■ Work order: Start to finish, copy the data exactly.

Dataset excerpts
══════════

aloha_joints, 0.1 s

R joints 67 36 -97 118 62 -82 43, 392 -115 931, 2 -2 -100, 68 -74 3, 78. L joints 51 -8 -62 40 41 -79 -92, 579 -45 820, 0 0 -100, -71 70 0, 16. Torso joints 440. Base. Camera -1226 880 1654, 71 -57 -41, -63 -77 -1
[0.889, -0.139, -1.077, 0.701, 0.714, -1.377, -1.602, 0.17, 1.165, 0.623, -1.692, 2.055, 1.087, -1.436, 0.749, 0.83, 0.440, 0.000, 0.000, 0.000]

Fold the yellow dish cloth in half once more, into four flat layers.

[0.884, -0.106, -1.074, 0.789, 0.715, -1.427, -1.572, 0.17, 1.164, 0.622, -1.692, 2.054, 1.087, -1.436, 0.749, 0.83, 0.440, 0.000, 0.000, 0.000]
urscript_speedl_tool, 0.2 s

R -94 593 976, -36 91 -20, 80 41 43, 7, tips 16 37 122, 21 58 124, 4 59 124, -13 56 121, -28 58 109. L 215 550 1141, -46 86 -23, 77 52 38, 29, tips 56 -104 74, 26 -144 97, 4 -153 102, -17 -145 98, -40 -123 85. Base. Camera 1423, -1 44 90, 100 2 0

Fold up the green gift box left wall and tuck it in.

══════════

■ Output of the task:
aloha_joints, 0.1 s

R joints 67 36 -97 118 62 -82 43, 392 -115 931, 2 -2 -100, 68 -74 3, 78. L joints 51 -8 -62 40 41 -79 -92, 579 -45 820, 0 0 -100, -71 70 0, 16. Torso joints 440. Base. Camera -1226 880 1654, 71 -57 -41, -63 -77 -1
[0.889, -0.139, -1.077, 0.701, 0.714, -1.377, -1.602, 0.17, 1.165, 0.623, -1.692, 2.055, 1.087, -1.436, 0.749, 0.83, 0.440, 0.000, 0.000, 0.000]

Fold the yellow dish cloth in half once more, into four flat layers.

[0.884, -0.106, -1.074, 0.789, 0.715, -1.427, -1.572, 0.17, 1.164, 0.622, -1.692, 2.054, 1.087, -1.436, 0.749, 0.83, 0.440, 0.000, 0.000, 0.000]
urscript_speedl_tool, 0.2 s

R -94 593 976, -36 91 -20, 80 41 43, 7, tips 16 37 122, 21 58 124, 4 59 124, -13 56 121, -28 58 109. L 215 550 1141, -46 86 -23, 77 52 38, 29, tips 56 -104 74, 26 -144 97, 4 -153 102, -17 -145 98, -40 -123 85. Base. Camera 1423, -1 44 90, 100 2 0

Fold up the green gift box left wall and tuck it in.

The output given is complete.